# PyStormTracker Roadmap

This document outlines the strategic plan for improving PyStormTracker's performance, CI/CD pipelines, and overall architecture, with a focus on high-resolution climate data scalability.

## 1. Performance & Scalability

*   **Prevent CPU Oversubscription (Numba vs. Dask/MPI):**
    *   *Current State:* Dask/MPI orchestrates processes, but Numba kernels lack explicit thread constraints. If `parallel=True` is used in Numba, it will oversubscribe CPU cores and cause thrashing.
    *   *Action:* Explicitly control thread topology inside worker tasks (e.g., `numba.set_num_threads(1)` when scaling via Dask/MPI processes).
*   **Vectorize the `SimpleLinker`:**
    *   *Current State:* Linking uses a vectorized Haversine matrix but remains $O(N \times M)$, which can be a bottleneck as trajectory counts scale.
    *   *Action:* Leverage `scipy.spatial.cKDTree` for nearest-neighbor lookups across time steps to convert spatial proximity searches to highly optimized C-level trees.
*   **Manage Memory Pressure (Chunking) (Completed):** 
    *   Implemented time-chunking across backends to prevent memory exhaustion on large datasets. This maintains optimal block-IO performance by avoiding metadata/locking overhead.
*   **Array-Backed Data Model (Completed):** 
    *   Transitioned from nested Python objects to flat, C-contiguous NumPy arrays for trajectories and centers.
*   **JIT-Optimized Kernels (Completed):** 
    *   Implemented core mathematical filters (Laplacian, Extrema, MGE, CCL) in GIL-free Numba JIT.
*   **GPU-Accelerated Preprocessing & Detection (Experimental):**
    *   *Action:* Expand JAX-native capabilities beyond spherical harmonic transforms and kinematic derivatives to include local extrema detection and Laplacian filtering. This will enable full end-to-end GPU/TPU acceleration for high-resolution datasets.
    *   *Status:* JAX-based spectral filtering and vector derivatives have been implemented as an experimental backend.

## 2. CI/CD & Testing

*   **Implement Performance Regression Testing:**
    *   *Current State:* No automated guardrails against JIT performance degradation.
    *   *Action:* Integrate `pytest-benchmark` with a deterministic synthetic dataset fixture. Add a CI job that fails if Numba execution time drops significantly compared to `main`.
*   **Dependency Audit:**
    *   *Action:* Add a weekly scheduled CI run of `uv sync --resolution lowest-direct` combined with `pytest` to ensure minimum versions in `pyproject.toml` remain accurate.
*   **Tiered Integration Testing (Completed):** 
    *   Implemented "Short" vs "Full" integration test suites to balance local dev speed with CI thoroughness.

## 3. Architecture

*   **Idiomatic Xarray Integration (`apply_ufunc`):**
    *   *Current State:* Xarray is primarily used as an I/O loader before dropping down to NumPy arrays and manual parallel orchestration.
    *   *Action:* Wrap core Numba filters inside `xr.apply_ufunc(..., dask="parallelized")`. This allows Xarray to natively handle chunking and distributed execution.
*   **Distributed Backends (Completed):** 
    *   Native support for Dask and MPI backends with **automatic environment detection** and fallback logic.
*   **Modern CLI & API (Completed):** 
    *   Grouped, logical command-line interface with auto-configuration of parallel workers.
    *   Flexible `Tracker` Protocol for cross-algorithm support.
*   **Remote Data Support (Completed):**
    *   Native support for remote Zarr datasets via HTTP, S3, and GS protocols with automatic format detection.

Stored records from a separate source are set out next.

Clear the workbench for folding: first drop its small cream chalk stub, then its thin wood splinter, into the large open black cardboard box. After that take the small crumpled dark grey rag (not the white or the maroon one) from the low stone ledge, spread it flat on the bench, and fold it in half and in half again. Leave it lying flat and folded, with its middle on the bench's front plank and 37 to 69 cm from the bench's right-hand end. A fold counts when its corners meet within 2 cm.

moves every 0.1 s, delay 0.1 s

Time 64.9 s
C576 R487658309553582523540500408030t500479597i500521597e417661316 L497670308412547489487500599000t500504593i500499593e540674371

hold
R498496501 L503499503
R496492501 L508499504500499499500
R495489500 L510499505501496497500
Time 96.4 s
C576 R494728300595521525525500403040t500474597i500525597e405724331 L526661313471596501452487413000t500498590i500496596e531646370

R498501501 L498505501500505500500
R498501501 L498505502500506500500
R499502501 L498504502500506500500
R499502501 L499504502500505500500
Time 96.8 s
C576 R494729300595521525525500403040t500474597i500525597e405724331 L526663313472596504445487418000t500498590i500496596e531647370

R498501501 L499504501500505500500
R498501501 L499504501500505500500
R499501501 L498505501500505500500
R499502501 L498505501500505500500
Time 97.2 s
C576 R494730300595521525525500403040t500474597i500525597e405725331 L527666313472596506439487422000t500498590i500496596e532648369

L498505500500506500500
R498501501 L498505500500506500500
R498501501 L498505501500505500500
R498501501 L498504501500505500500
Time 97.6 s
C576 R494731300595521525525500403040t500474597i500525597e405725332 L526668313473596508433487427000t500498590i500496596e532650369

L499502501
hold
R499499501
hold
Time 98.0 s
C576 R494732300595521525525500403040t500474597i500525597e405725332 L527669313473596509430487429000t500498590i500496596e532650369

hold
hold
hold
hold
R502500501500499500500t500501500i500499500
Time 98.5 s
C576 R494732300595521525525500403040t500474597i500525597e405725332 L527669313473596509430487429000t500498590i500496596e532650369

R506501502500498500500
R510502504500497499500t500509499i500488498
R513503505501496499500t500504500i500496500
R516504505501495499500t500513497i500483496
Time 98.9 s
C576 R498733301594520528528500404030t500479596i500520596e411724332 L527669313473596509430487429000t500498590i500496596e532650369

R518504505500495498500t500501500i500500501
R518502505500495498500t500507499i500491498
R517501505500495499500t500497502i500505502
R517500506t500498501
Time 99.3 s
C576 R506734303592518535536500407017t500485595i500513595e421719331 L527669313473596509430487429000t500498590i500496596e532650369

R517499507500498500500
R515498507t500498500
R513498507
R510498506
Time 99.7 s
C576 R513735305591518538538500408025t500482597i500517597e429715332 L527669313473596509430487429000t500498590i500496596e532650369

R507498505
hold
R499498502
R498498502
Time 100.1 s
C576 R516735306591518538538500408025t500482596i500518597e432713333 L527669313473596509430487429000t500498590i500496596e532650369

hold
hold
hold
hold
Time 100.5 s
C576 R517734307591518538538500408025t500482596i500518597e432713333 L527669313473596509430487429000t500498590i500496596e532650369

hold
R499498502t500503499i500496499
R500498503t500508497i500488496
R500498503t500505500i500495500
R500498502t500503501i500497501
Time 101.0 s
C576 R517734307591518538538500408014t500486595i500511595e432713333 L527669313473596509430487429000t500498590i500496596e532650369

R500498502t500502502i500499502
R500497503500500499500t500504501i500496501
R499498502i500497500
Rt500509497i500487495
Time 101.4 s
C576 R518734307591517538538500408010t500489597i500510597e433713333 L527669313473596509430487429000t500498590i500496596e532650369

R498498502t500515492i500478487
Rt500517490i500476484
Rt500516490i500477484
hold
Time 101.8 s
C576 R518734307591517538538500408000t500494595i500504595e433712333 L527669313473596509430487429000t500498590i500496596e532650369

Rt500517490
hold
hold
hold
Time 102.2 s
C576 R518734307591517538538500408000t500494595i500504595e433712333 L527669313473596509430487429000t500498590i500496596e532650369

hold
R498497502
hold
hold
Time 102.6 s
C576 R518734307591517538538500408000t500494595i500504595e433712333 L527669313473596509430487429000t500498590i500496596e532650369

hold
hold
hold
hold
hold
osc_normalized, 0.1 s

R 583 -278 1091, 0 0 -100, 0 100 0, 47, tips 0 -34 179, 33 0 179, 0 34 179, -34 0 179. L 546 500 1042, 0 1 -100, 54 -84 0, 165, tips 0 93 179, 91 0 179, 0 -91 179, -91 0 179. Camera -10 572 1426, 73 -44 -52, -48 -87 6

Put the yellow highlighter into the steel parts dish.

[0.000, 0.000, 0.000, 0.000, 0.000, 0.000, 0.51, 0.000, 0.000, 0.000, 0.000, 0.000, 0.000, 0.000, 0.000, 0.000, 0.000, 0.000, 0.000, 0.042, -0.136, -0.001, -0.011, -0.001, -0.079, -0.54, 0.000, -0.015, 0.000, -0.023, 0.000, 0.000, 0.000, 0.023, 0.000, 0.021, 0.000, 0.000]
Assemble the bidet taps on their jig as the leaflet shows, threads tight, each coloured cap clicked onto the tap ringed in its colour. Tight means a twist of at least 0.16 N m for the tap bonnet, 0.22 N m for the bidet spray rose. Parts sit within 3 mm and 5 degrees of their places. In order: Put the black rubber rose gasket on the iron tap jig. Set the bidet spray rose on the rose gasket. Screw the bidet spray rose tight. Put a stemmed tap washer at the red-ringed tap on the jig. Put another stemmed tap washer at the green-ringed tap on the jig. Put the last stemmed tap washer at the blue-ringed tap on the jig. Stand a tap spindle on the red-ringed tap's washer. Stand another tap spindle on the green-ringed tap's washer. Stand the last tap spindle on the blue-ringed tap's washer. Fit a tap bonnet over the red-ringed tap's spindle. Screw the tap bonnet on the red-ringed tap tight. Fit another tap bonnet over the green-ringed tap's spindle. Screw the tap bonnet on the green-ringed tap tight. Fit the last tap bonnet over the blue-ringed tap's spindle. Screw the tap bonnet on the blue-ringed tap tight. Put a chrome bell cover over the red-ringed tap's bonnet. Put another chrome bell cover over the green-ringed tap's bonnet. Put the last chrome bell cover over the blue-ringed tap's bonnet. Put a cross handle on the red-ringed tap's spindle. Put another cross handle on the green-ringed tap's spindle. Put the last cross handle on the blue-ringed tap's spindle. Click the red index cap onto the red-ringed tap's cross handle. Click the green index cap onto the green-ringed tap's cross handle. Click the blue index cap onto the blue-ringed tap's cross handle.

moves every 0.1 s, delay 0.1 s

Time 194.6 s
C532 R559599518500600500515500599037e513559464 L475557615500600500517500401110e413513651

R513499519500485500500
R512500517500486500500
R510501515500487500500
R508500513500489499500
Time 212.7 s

## 4. Distribution & Ecosystem

*   **Modular Dependencies (Completed):**
    *   Optional dependency groups (e.g., `[hodges]`, `[mpi]`, `[grib]`) to minimize build-time requirements and simplify installation in constrained environments like ReadTheDocs.
*   **Conda-forge Distribution (Completed):**
    *   Available on `conda-forge` for easy cross-platform installation.

## 5. Feature Implementation

*   **HodgesTracker Integration (Completed):** 
    *   Native Python/Numba implementation of the Modified Greedy Exchange (MGE) algorithm with algorithmic parity to TRACK-1.5.2.
*   **Preprocessing (Completed):** 
*   **HodgesTracker Refinement (In Progress):** 
    *   *Action:* Implement Dierckx B-spline surface fitting and evaluation in Numba to achieve bit-wise coordinate identity with original TRACK software.
*   **Postprocessing (Track Metrics):**
    *   *Action:* Implement Accumulated Track Activity (ATA) and other storm track metrics from **Yau and Chang (2020)**.
*   **JAX-Based Feature Detection (Proposed):**
    *   *Action:* Develop JAX-native implementations of the extrema detection and intensity refinement kernels to support high-throughput, GPU-resident tracking pipelines.